Hayduke Trail Day 41: Home on the Range, Crossing to Zion

Daily Neat Beat
Day 41
Total Miles: 11.5
Cumulative Miles: 674.4
Map of Hayduke Trail Day 41: from head of Hack Canyon to Yellowstone Spring on the Arizona Strip
“We are headed to Yellowstone”, Ray tells the guy in a white truck with a camouflage ATV in the back. The guy looks at us like we are crazy. “Err, Yellowstone Spring” I quickly clarify, “you know, the one that is about 11 miles from here”. “I thought you guys might need a ride” he says. “Did your car break down?”. My belief in humanity is once again renewed. We were not even looking for a ride yet he turned off the main dirt road when he saw us walking towards it to help. People take care of each other out here.
Cows and calves on the Arizona Strip

Of course he is right to assume no one in their right mind would voluntarily be hiking here. We have left the beautiful side canyons of the Grand Canyon and are now in the open sage country where the only wildlife are cows, and dust gets in your teeth. It is the “in between” where we cross a wide desert valley of sagebrush to get from the Grand Canyon to Zion National Park. 

This cow looked very pregnant!

We could have skipped this part as we have been hiking the Hayduke using a two car shuttle. But we are purists, we both feel we need to hike a connected line from Arches to Zion. Never mind that the Hayduke meanders all over the place and that alternate routes are encouraged. It has to be a connected hiking route that is hiked, for us at least. Hike your own hike as people fondly like to say. 

Ray hiking the fence line. We are headed for those mountains way off in the distance.

Ray tries to explain what we are doing to the guy in the pickup.
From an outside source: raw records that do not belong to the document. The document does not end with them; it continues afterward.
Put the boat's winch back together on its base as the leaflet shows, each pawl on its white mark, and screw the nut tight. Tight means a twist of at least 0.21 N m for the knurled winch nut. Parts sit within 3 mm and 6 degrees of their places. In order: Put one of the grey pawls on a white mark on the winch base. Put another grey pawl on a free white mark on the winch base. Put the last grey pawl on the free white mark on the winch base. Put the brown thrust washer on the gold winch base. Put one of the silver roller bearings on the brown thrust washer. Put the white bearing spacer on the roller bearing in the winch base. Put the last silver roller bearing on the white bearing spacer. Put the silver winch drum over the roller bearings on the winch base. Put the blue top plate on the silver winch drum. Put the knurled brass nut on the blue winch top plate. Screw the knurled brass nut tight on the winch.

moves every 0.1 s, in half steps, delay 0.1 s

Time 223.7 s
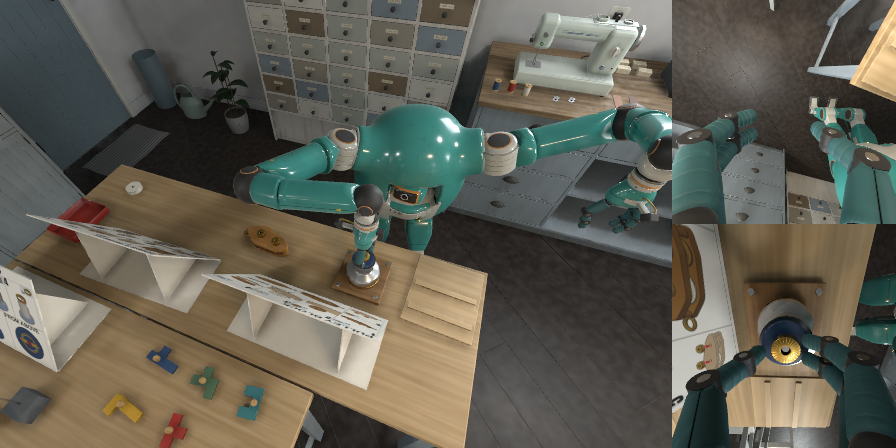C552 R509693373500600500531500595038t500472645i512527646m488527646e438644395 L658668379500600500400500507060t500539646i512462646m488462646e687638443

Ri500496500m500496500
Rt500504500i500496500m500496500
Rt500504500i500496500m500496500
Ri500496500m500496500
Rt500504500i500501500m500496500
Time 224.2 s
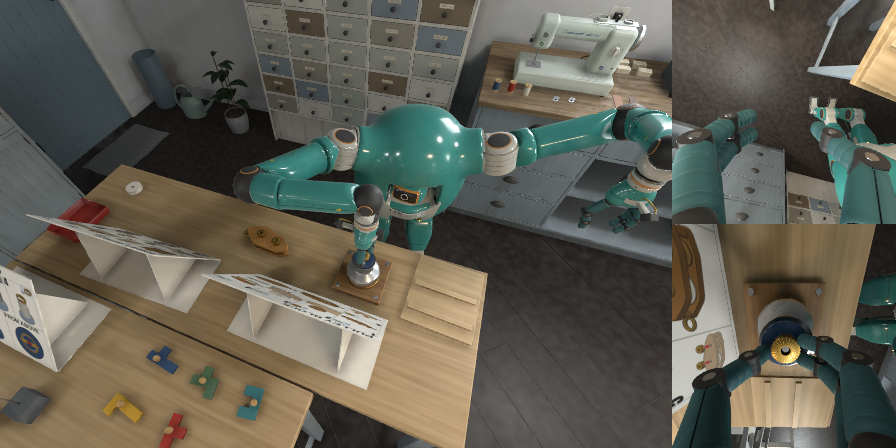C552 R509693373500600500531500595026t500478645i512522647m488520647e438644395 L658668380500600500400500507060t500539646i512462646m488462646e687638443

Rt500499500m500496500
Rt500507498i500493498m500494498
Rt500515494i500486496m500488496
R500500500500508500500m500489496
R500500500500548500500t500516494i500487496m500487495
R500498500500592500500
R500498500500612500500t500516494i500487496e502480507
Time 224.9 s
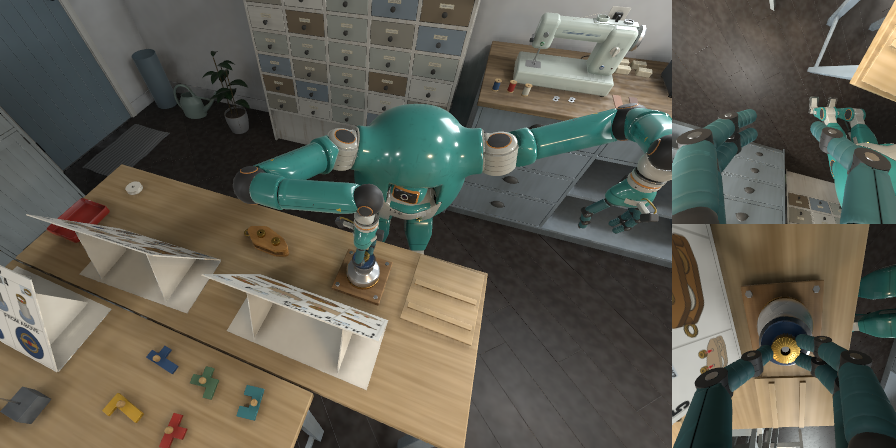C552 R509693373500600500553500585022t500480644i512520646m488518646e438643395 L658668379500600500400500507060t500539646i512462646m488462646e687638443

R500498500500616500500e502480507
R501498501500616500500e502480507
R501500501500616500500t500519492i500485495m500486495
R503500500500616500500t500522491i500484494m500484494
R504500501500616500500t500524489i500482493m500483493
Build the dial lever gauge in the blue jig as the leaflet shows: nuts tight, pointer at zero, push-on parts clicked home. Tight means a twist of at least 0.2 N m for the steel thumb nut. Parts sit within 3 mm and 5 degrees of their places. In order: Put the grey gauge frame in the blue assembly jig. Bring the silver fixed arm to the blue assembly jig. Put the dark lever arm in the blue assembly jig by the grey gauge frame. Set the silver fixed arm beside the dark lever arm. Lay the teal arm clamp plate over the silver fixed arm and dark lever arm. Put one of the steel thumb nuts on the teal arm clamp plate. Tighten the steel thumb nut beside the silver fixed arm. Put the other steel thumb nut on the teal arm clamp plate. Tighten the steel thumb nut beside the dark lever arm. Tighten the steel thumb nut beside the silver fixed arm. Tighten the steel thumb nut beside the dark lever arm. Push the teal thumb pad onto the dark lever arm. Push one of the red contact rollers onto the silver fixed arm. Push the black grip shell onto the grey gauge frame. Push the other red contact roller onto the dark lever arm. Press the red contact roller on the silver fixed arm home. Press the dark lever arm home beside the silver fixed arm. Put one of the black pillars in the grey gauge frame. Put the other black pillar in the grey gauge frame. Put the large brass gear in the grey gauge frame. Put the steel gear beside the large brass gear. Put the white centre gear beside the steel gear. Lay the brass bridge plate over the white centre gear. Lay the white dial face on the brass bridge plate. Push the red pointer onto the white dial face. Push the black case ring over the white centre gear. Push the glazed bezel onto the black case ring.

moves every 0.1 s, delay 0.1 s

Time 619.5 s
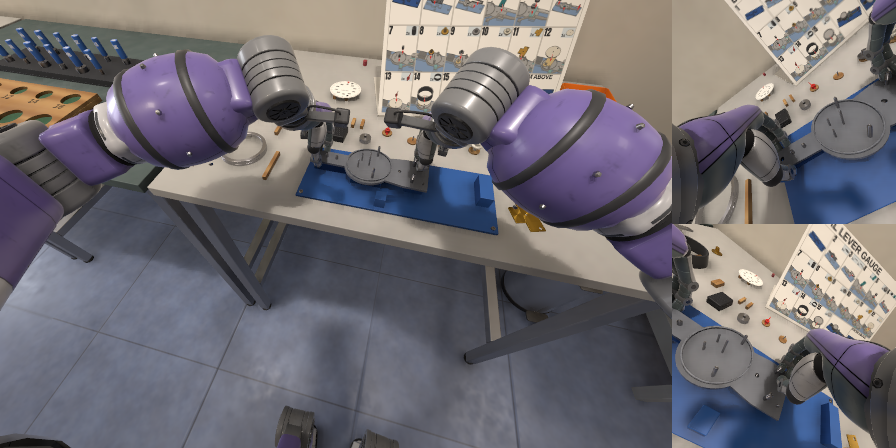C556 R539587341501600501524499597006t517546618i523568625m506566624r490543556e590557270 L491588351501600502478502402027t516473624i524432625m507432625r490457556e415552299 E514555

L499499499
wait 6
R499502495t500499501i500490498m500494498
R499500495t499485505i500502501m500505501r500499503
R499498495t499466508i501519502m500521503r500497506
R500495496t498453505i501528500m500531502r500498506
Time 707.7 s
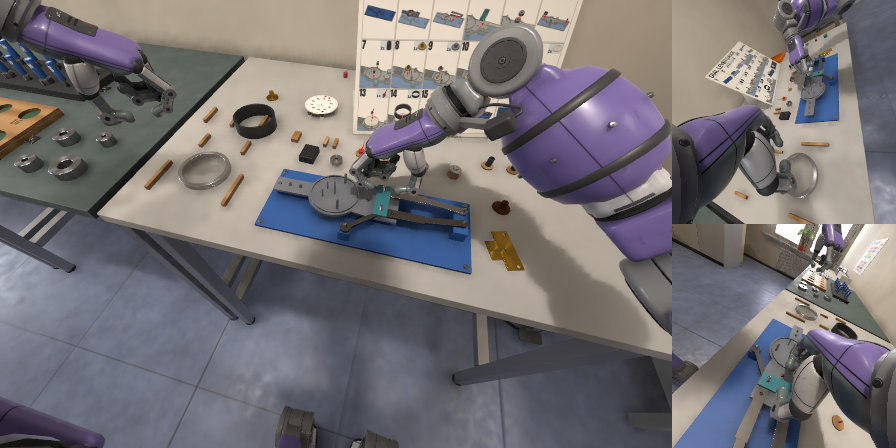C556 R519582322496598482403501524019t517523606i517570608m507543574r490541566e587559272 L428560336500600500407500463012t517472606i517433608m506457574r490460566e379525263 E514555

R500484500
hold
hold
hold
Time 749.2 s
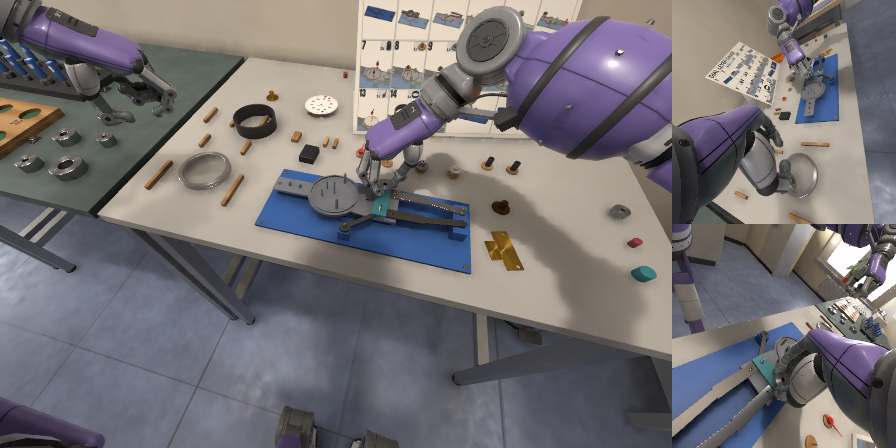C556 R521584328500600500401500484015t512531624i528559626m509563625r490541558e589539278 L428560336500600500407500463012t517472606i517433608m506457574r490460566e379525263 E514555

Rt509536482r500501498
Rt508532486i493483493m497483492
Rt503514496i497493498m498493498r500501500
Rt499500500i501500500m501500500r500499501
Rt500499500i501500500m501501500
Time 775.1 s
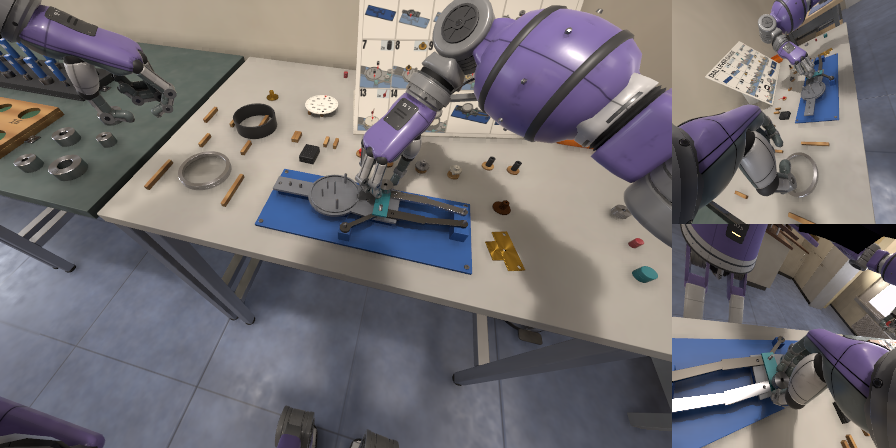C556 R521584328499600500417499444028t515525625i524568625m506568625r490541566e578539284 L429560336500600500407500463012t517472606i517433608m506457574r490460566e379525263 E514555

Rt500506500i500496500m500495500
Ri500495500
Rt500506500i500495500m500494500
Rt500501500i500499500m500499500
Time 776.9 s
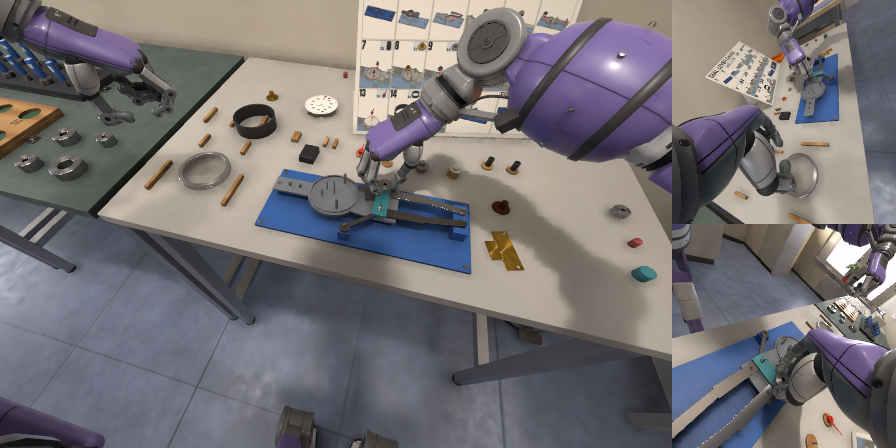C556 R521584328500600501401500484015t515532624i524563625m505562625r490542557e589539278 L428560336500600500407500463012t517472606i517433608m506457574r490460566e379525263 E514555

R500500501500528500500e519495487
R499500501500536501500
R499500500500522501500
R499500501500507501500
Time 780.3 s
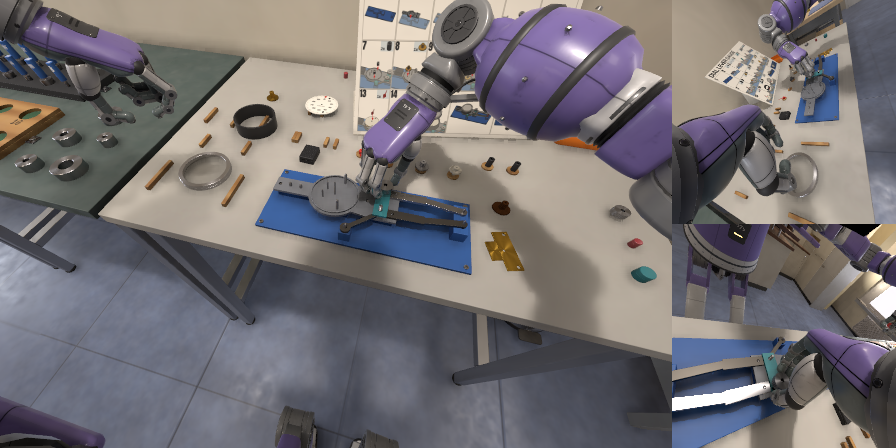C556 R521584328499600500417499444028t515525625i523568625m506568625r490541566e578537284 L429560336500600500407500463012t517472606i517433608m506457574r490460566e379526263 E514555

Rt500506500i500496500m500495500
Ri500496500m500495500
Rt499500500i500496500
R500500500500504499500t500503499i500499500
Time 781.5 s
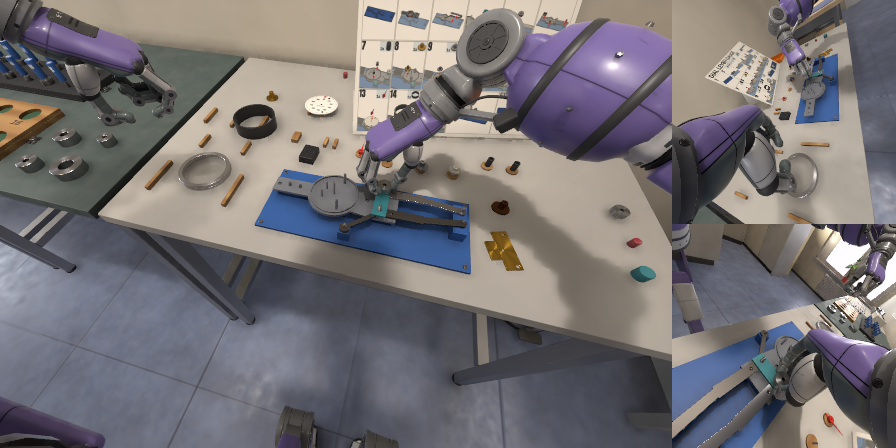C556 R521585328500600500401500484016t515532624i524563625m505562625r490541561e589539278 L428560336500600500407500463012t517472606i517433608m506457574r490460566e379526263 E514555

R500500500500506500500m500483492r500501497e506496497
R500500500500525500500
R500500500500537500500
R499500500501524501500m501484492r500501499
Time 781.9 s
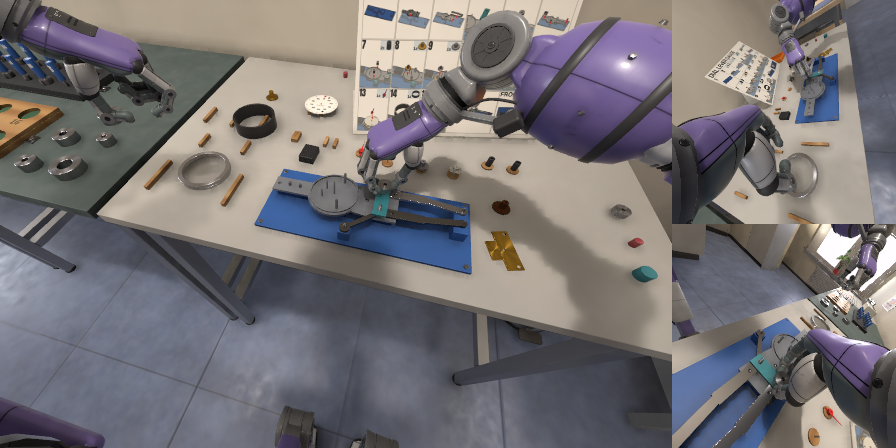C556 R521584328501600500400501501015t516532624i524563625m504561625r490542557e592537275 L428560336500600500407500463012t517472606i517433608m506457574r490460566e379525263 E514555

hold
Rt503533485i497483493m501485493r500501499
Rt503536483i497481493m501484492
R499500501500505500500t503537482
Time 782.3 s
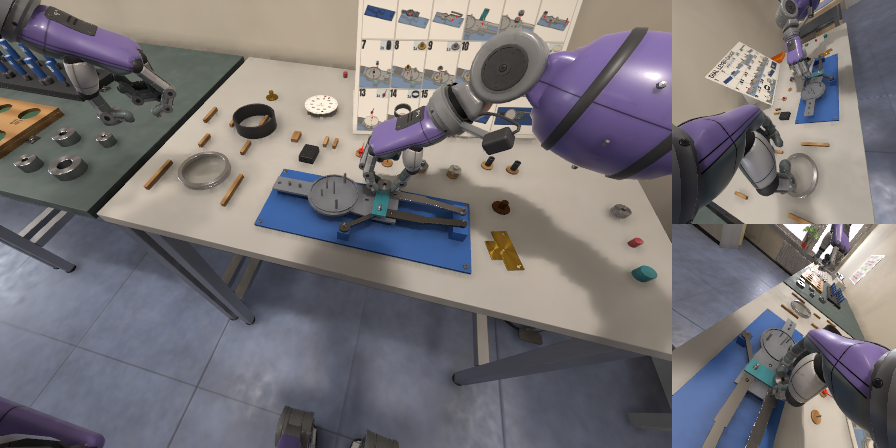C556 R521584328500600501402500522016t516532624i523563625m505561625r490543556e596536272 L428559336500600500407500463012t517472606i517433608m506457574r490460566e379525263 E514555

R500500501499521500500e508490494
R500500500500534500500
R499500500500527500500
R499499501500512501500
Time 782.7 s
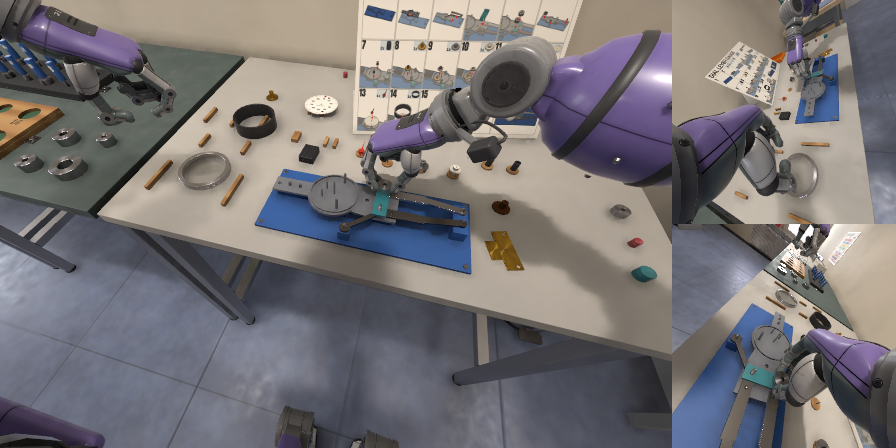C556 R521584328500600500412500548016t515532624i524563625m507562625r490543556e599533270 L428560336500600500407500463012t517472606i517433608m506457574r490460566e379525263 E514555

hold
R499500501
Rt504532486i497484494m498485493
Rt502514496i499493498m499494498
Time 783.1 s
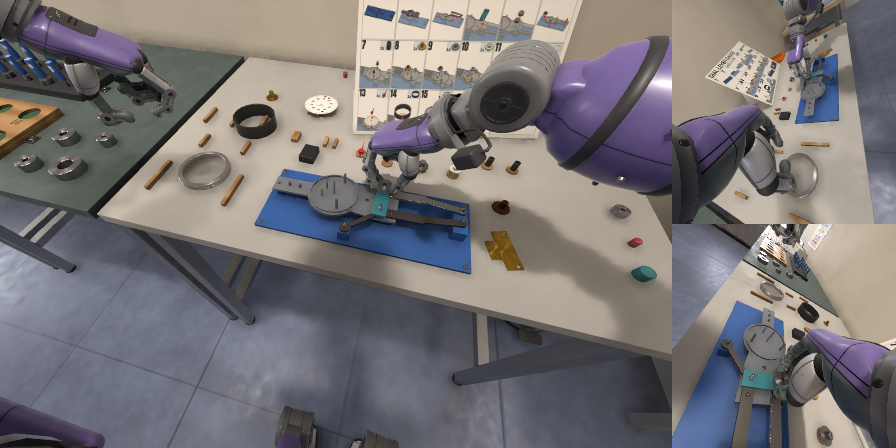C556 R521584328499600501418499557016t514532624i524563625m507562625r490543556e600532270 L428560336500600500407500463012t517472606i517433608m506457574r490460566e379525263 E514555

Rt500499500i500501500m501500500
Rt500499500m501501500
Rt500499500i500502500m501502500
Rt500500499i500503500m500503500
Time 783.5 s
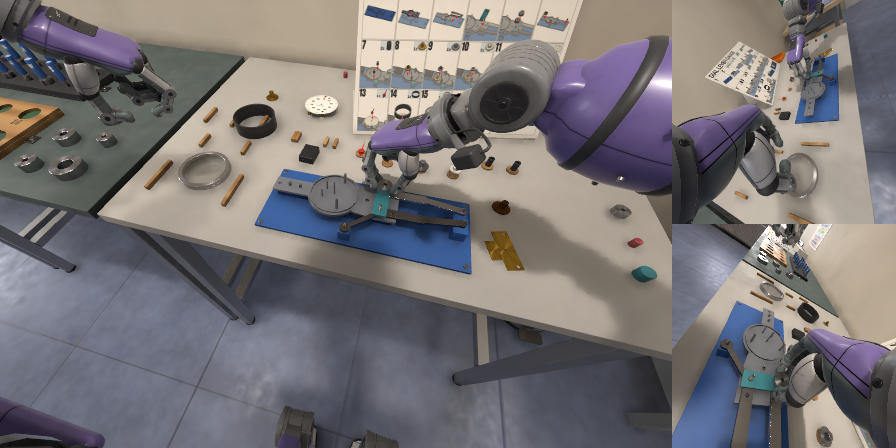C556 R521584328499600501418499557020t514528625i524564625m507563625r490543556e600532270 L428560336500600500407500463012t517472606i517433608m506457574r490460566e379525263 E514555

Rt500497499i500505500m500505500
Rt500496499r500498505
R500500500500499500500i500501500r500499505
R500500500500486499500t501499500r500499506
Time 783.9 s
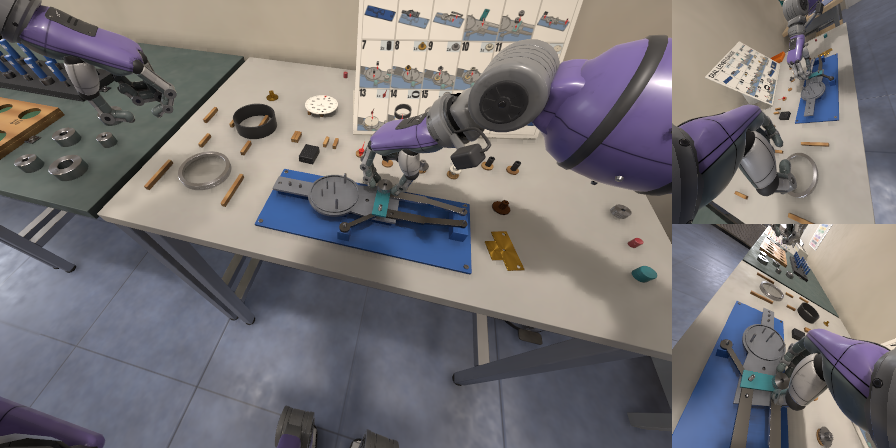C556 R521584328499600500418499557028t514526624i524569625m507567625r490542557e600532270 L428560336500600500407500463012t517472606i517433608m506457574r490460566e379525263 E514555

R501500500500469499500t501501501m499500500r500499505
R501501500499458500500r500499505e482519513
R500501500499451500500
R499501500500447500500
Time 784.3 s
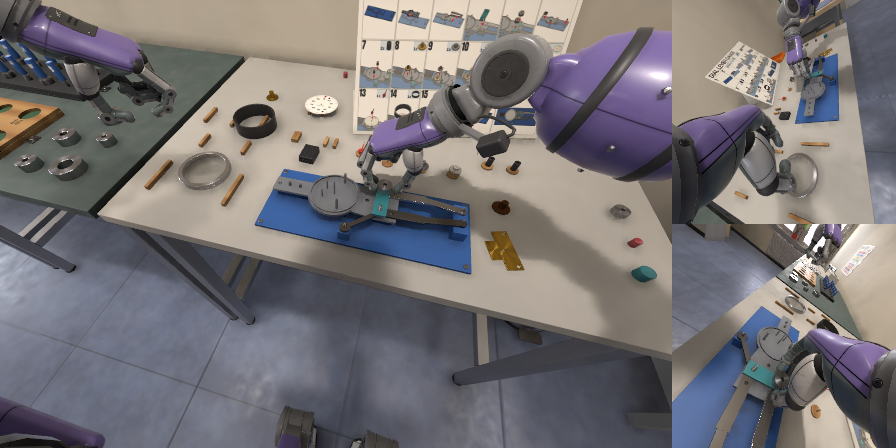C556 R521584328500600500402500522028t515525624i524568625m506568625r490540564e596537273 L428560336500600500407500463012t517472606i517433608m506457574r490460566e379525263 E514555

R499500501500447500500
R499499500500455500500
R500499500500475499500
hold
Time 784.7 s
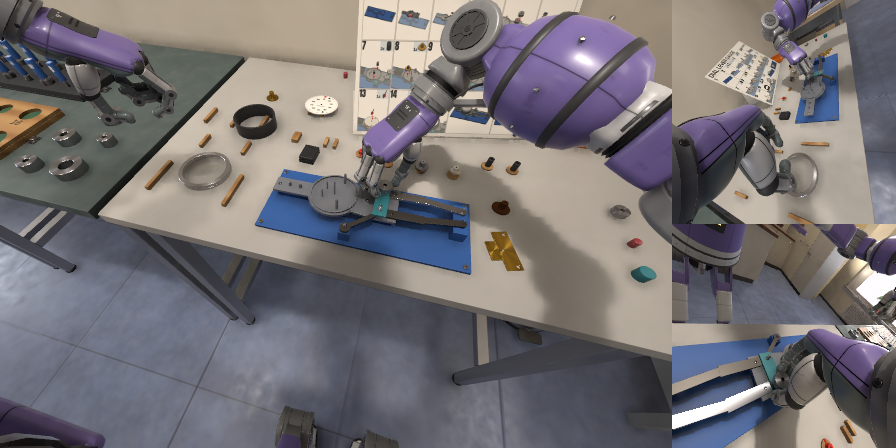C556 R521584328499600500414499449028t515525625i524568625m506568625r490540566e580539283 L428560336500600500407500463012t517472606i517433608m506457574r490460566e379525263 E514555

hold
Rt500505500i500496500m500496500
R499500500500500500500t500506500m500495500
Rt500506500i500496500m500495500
He waves his arms around “we are doing a LONG hike and started in Arches National Park about two months ago. We are headed to Zion and, thanks, but we don’t need a ride.”

Maybe we should have just left it as we are headed to Yellowstone. Now he really looks perplexed.
 
The guy in the truck finally takes off, convinced that we are crazy but don’t need to be rescued. He got his turkey that morning and these two he will leave beside the road.
 
It is a short day for us as we are stopping at one of the only springs in this “home on the range” valley and we will be following dirt roads. It feels relaxing and pretty soon Ray and I go into our “kid curiosity” mode where  we get absorbed in what is happening around us.
“What are these holes in the road? They look like tiny kivas” I say to Ray.
Pencil-sized holes with built up clay around them in the road.

We are now both down on our hands and knees looking at these pencil-sized holes with clay built up around them in the dirt road. Good thing Mr. White Truck doesn’t see us now, both of us with our hands in the dirt, kneeling in the road.

A digger bee backing out of one of the holes
A digger bee flying away from it’s nest

Pretty soon an insect butt appears in the hole and what looks like a honey bee pulls out and flies away. Only it isn’t a honeybee, it’s a digger bee, probably a female, who has just been digging with her jaws and legs, by herself, to make a nest. Digger bees are the industrious cousin to the honey bee. No worker bees to help her with the nest. No “Queen Bee” status here.

Digger bees aren’t our only entertainment today.  Two pronghorns are startled by our presence and take off at a full gallop. They move effortlessly through the landscape. I imagine if you put a plate on one of their heads, it would stay on even when they are at a full gallop. There is no jerking or bouncing in their movement.
Pronghorns running through the grasses and sagebrush

These two run and stop behind a juniper tree and peer around to see if we see them. I feel like we are playing hide and seek only for them it is survival.

Collapsed soils in the road.

The day continues with more fun and discovery. We spot two horned lizards trying to blend into their surroundings. I had read that when a horned lizard feels threatened by a predator it will shoot blood out of its eye sockets. We moved the grass away from the second lizard to take a picture and it closes its eyes. Maybe it was getting ready to shoot blood and would have if we had tried to pick it up. But we leave it be.

A Greater Short-Horned Lizard
A Desert Short-Horned Lizard. This one was closing it’s eyes when I pulled away the grasses. Maybe it was getting ready to shoot blood….

We get to Yellowstone Spring which is actually quite a pretty spot with a ridge with yellow and red sandstone outcrops.

The Yellowstone Spring area

There is a fault that goes right up the little valley where the spring is. Ray and I settle in and eat our dinners and afterwards are enjoying the evening when Ray says “don’t come unglued but look at what I found”. He points to a projectile point that is in perfect condition, over 4 inches long with a rounded stem. Of course I come unglued! What an amazing find. We speculate about the age and what animals it might have been used to hunt. The spring and surrounding outcrops create such a perfect place to trap animals. We spend the next hour looking around and find little pieces of pottery and chips but nothing like the point Ray found. I dream of our ancestors that night. Pronghorn? Deer? What were they hunting….

An intact projectile point that is over 4 inches long.